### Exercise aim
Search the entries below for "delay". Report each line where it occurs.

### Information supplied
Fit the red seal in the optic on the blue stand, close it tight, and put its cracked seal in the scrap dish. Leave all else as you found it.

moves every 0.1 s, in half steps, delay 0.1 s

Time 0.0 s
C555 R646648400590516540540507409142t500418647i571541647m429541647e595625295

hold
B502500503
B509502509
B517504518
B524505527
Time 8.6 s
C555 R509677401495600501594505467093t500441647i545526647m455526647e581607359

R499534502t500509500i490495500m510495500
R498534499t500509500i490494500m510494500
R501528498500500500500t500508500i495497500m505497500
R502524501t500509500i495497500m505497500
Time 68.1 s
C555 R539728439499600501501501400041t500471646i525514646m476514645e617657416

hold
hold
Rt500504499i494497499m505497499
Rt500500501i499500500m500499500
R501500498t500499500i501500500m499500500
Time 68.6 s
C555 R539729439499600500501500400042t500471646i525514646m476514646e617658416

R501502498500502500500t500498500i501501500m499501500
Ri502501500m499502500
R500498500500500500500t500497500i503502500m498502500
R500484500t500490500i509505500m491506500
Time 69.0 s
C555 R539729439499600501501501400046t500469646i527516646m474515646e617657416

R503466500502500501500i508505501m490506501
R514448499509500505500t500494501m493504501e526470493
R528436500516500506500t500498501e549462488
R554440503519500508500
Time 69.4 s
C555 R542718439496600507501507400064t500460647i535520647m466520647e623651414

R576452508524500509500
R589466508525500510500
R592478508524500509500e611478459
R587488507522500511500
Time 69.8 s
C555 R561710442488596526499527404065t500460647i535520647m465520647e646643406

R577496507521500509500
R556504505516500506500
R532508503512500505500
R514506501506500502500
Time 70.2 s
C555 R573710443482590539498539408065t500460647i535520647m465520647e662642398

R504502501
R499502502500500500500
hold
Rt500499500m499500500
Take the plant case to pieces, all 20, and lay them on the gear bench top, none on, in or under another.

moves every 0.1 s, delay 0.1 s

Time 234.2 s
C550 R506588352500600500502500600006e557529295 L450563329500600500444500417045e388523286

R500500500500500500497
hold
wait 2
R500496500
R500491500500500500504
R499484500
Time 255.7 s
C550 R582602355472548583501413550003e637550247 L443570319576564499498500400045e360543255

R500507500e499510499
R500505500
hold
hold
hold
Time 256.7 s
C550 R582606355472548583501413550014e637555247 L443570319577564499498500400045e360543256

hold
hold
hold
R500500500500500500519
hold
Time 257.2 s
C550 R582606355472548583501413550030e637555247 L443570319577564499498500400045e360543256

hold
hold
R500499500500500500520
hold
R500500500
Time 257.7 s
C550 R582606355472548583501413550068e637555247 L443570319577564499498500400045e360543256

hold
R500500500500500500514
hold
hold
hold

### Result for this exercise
moves every 0.1 s, in half steps, delay 0.1 s
moves every 0.1 s, delay 0.1 s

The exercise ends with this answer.